La seule et unique fois où la médecine du travail est entré en jeu , ce fut pour une grotesque sottise.  Notre chauffeur-livreur ayant été atteint d'un cancer incurable,  la question de son retour en entreprise après un début de traitement purement symptomatique s'est posée.  Le poste consistait à livrer des ordinateurs  et à la installer chez les clients. Le malheureux ne pouvait plus utiliser son bras droit paralyser par l'action de la tumeur et un acte chirurgical maladroit qui avait couper un nerf critique.  Le chauffeur ne pouvait plus toucher un volant. Le livreur ne pouvait plus porter quoi que ce soit.  L'homme était donc condamné et inapte à tout travail.

Qu'a fait la médecine du travail : elle l'a déclaré apte !  Ce brave garçon restait assis le bras pendant sur un siège toute la journée. Mais il devait se taper deux trajets par jour particulièrement pénibles.  Le temps de prendre conscience de la situation (on marche sur des œufs dans ce genre de cas) il fallut bien téléphoner à la médecine du travail pour demander des explications. Après quelques rugueuses  passes verbales téléphoniques qui n'avaient rien donné (le secret médical, vous comprenez) , une visite au centre s'imposa. La directrice du centre admit bien volontiers que le cas paraissait bizarre mais qu'en vérité c'est l'épouse, qui ne voulait pas de son mari dans ses pattes  à la maison, qui était intervenue pour qu'il retravaille et que vu la nature explosive de la dame il valait mieux qu'il reste tranquille dans l'entreprise.  De toutes façons il n'en avait plus pour longtemps, alors, si nous voulions prendre ce malade en patience….

Pendant ce temps là l'entreprise payait un livreur et ne faisait plus de livraison !

Au même moment la concierge, pardon la gardienne, de l'immeuble où étaient logés nos bureaux et qui  en faisaient le ménage nous demandait si nous serions d'accord pour que son mari fasse le travail à sa place pendant les périodes de vacances, mais sans le dire : ce brave garçon était en arrêt maladie de très très longue durée pour mal de dos, le fameux "mal des Portuguais" qui avaient trouvé ce moyen pour cumuler deux rémunérations.  


La médecine du travail  était donc  capable de sortir du travail des salariés qui pouvaient travailler et de rétablir dans le travail des salariés qui ne pouvaient plus travailler.

Tableau !

Oui décidemment, il faut, pour tout le secteur tertiaire, supprimer la médecine du travail au profit d'une cellule réduite d'épidémiologistes, chargé d'orienter la politique de santé publique au travail  et de  véritables médecins contrôleurs  chargés de recevoir les malades prétendant à un arrêt maladie ou à une invalidité.

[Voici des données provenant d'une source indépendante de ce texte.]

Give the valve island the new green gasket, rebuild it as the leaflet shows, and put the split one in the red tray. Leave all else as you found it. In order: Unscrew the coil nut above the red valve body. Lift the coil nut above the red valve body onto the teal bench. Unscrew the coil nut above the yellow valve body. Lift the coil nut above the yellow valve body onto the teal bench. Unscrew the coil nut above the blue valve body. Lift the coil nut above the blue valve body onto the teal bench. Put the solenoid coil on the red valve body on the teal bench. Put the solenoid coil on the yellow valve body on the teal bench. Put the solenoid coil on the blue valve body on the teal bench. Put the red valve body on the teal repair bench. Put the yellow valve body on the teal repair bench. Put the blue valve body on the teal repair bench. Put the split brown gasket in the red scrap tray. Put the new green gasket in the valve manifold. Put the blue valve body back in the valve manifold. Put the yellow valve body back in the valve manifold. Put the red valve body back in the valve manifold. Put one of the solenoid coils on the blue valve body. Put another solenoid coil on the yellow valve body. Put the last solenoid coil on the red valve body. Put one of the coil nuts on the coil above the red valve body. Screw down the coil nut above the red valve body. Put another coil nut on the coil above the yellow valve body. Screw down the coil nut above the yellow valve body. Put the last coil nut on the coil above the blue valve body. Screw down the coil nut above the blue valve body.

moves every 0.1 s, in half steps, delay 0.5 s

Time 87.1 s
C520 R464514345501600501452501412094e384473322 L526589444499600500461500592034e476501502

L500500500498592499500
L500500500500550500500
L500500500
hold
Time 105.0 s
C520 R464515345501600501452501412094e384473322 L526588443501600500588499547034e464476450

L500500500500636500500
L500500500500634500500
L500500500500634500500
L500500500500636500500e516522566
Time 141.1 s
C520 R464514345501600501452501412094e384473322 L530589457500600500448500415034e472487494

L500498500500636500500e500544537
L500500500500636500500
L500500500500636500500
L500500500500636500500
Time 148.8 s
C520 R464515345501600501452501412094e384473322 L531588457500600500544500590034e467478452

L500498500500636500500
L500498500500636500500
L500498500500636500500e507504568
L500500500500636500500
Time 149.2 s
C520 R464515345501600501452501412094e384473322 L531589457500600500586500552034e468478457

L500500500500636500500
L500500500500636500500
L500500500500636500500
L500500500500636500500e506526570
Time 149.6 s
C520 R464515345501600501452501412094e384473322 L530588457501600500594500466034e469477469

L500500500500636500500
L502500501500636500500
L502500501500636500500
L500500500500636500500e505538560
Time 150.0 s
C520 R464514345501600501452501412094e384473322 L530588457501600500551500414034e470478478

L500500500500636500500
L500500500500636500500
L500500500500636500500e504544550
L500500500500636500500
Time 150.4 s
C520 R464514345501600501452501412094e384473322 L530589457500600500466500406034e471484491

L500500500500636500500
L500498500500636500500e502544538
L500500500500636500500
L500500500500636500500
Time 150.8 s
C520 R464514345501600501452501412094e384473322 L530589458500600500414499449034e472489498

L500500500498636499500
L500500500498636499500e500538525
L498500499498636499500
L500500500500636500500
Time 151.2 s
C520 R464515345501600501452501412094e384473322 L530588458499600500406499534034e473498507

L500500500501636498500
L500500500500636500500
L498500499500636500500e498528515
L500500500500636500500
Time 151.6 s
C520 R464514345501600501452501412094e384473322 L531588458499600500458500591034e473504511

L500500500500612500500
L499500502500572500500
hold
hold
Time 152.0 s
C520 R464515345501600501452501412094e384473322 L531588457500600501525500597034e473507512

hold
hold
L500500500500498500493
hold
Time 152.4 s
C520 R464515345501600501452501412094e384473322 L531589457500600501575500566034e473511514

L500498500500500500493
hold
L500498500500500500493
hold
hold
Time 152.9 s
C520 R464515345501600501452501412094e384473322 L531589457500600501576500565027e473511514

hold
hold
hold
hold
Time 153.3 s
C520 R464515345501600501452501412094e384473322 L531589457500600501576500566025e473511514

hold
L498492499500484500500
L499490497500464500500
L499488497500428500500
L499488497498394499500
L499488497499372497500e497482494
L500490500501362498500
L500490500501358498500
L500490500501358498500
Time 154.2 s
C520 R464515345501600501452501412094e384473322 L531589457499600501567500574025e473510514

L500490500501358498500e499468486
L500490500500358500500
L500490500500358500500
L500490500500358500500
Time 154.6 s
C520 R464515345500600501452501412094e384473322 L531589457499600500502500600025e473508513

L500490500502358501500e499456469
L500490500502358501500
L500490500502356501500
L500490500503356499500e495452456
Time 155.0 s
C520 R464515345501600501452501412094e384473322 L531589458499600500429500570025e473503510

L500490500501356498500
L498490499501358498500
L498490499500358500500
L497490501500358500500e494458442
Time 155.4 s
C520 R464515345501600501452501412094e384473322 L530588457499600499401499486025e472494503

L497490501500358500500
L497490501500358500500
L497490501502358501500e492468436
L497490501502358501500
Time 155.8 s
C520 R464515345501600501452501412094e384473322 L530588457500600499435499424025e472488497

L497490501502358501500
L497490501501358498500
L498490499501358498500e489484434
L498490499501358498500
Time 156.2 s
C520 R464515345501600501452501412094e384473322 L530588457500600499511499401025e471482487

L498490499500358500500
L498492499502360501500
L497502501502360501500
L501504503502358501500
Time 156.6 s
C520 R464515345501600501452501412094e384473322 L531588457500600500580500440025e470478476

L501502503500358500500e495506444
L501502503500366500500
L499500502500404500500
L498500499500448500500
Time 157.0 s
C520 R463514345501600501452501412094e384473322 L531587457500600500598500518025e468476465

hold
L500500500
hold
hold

Les médecins généralistes perdraient le pouvoir de déclencher des arrêts maladie  mais récupéreraient la visite obligatoire annuelle, et tout dans tout ne perdraient rien s'ils sont honnêtes dans leur travail ).  Evidemment les voyous qui se font une clientèle actuellement en distribuant généreusement les arrêts maladie seraient affectés. Et alors ?

Cette réforme est si simple qu'elle ne sera naturellement pas faite.  Le paritarisme permet à des syndicats salariaux et patronaux  de faire rémunérer des permanents pour gérer ce système gigantesque  et  inutile (pensez : près de 15.000.000 de visites inutiles à 300 euros l'unité). De nombreux centres agréés vivent de ce petit négoce futile et malsain.  Tout ce petit monde se cache derrière la mission de santé publique de protection du salarié, sans y contribuer le moins du monde et pour un coût astronomique.

Ainsi va la France entre Ubu et abus de toutes sortes.

Indignez- vous ? Révoltez-vous ?

Allons, allons. Vous êtes en France le pays où le faux semblant et les fausses réformes sont de règle, les ministres les interlocuteurs des lobbies, les parlementaires des zombis, et les entreprises des vaches à lait.   Enfin, tant qu'il y en aura.